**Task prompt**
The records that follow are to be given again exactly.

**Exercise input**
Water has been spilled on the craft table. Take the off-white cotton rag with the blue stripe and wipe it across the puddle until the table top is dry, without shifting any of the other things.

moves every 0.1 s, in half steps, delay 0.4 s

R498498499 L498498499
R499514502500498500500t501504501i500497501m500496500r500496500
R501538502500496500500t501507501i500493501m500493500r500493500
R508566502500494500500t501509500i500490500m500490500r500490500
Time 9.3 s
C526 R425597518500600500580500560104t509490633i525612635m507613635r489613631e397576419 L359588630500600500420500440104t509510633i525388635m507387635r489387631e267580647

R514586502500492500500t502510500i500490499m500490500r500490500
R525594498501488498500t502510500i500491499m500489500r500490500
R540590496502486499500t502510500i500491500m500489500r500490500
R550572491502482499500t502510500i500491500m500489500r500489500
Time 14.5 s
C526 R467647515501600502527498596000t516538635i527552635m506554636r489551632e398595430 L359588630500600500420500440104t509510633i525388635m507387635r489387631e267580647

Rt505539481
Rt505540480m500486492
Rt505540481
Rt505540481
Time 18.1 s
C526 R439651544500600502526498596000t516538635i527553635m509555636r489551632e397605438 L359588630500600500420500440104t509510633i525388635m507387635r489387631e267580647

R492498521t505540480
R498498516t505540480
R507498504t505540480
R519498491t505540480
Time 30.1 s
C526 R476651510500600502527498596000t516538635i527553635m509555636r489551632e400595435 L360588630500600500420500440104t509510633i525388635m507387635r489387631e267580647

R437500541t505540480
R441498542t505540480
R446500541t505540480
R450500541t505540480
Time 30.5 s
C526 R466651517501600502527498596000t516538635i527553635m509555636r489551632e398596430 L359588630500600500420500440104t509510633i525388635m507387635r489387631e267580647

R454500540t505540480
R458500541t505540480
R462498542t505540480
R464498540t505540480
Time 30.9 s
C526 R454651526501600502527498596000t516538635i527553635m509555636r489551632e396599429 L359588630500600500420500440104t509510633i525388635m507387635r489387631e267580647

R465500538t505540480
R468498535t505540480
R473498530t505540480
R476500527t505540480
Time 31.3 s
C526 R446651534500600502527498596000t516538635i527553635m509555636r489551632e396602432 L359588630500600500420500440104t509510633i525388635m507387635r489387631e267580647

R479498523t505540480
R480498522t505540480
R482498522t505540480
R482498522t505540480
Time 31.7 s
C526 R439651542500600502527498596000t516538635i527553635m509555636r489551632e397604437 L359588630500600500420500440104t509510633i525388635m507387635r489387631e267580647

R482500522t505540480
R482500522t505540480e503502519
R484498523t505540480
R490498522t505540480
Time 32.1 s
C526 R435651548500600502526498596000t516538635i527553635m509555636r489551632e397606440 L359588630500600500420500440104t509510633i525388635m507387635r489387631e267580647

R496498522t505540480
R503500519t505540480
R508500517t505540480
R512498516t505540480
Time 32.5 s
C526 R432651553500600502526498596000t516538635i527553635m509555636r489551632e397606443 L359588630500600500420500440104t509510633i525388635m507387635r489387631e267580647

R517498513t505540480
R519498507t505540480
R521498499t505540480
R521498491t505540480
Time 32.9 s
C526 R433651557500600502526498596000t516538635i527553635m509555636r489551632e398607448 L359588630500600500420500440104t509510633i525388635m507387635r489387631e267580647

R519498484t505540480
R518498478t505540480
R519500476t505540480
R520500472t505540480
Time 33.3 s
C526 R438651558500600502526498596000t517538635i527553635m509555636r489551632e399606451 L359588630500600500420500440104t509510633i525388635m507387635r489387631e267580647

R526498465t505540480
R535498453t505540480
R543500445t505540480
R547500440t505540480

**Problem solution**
Water has been spilled on the craft table. Take the off-white cotton rag with the blue stripe and wipe it across the puddle until the table top is dry, without shifting any of the other things.

moves every 0.1 s, in half steps, delay 0.4 s

R498498499 L498498499
R499514502500498500500t501504501i500497501m500496500r500496500
R501538502500496500500t501507501i500493501m500493500r500493500
R508566502500494500500t501509500i500490500m500490500r500490500
Time 9.3 s
C526 R425597518500600500580500560104t509490633i525612635m507613635r489613631e397576419 L359588630500600500420500440104t509510633i525388635m507387635r489387631e267580647

R514586502500492500500t502510500i500490499m500490500r500490500
R525594498501488498500t502510500i500491499m500489500r500490500
R540590496502486499500t502510500i500491500m500489500r500490500
R550572491502482499500t502510500i500491500m500489500r500489500
Time 14.5 s
C526 R467647515501600502527498596000t516538635i527552635m506554636r489551632e398595430 L359588630500600500420500440104t509510633i525388635m507387635r489387631e267580647

Rt505539481
Rt505540480m500486492
Rt505540481
Rt505540481
Time 18.1 s
C526 R439651544500600502526498596000t516538635i527553635m509555636r489551632e397605438 L359588630500600500420500440104t509510633i525388635m507387635r489387631e267580647

R492498521t505540480
R498498516t505540480
R507498504t505540480
R519498491t505540480
Time 30.1 s
C526 R476651510500600502527498596000t516538635i527553635m509555636r489551632e400595435 L360588630500600500420500440104t509510633i525388635m507387635r489387631e267580647

R437500541t505540480
R441498542t505540480
R446500541t505540480
R450500541t505540480
Time 30.5 s
C526 R466651517501600502527498596000t516538635i527553635m509555636r489551632e398596430 L359588630500600500420500440104t509510633i525388635m507387635r489387631e267580647

R454500540t505540480
R458500541t505540480
R462498542t505540480
R464498540t505540480
Time 30.9 s
C526 R454651526501600502527498596000t516538635i527553635m509555636r489551632e396599429 L359588630500600500420500440104t509510633i525388635m507387635r489387631e267580647

R465500538t505540480
R468498535t505540480
R473498530t505540480
R476500527t505540480
Time 31.3 s
C526 R446651534500600502527498596000t516538635i527553635m509555636r489551632e396602432 L359588630500600500420500440104t509510633i525388635m507387635r489387631e267580647

R479498523t505540480
R480498522t505540480
R482498522t505540480
R482498522t505540480
Time 31.7 s
C526 R439651542500600502527498596000t516538635i527553635m509555636r489551632e397604437 L359588630500600500420500440104t509510633i525388635m507387635r489387631e267580647

R482500522t505540480
R482500522t505540480e503502519
R484498523t505540480
R490498522t505540480
Time 32.1 s
C526 R435651548500600502526498596000t516538635i527553635m509555636r489551632e397606440 L359588630500600500420500440104t509510633i525388635m507387635r489387631e267580647

R496498522t505540480
R503500519t505540480
R508500517t505540480
R512498516t505540480
Time 32.5 s
C526 R432651553500600502526498596000t516538635i527553635m509555636r489551632e397606443 L359588630500600500420500440104t509510633i525388635m507387635r489387631e267580647

R517498513t505540480
R519498507t505540480
R521498499t505540480
R521498491t505540480
Time 32.9 s
C526 R433651557500600502526498596000t516538635i527553635m509555636r489551632e398607448 L359588630500600500420500440104t509510633i525388635m507387635r489387631e267580647

R519498484t505540480
R518498478t505540480
R519500476t505540480
R520500472t505540480
Time 33.3 s
C526 R438651558500600502526498596000t517538635i527553635m509555636r489551632e399606451 L359588630500600500420500440104t509510633i525388635m507387635r489387631e267580647

R526498465t505540480
R535498453t505540480
R543500445t505540480
R547500440t505540480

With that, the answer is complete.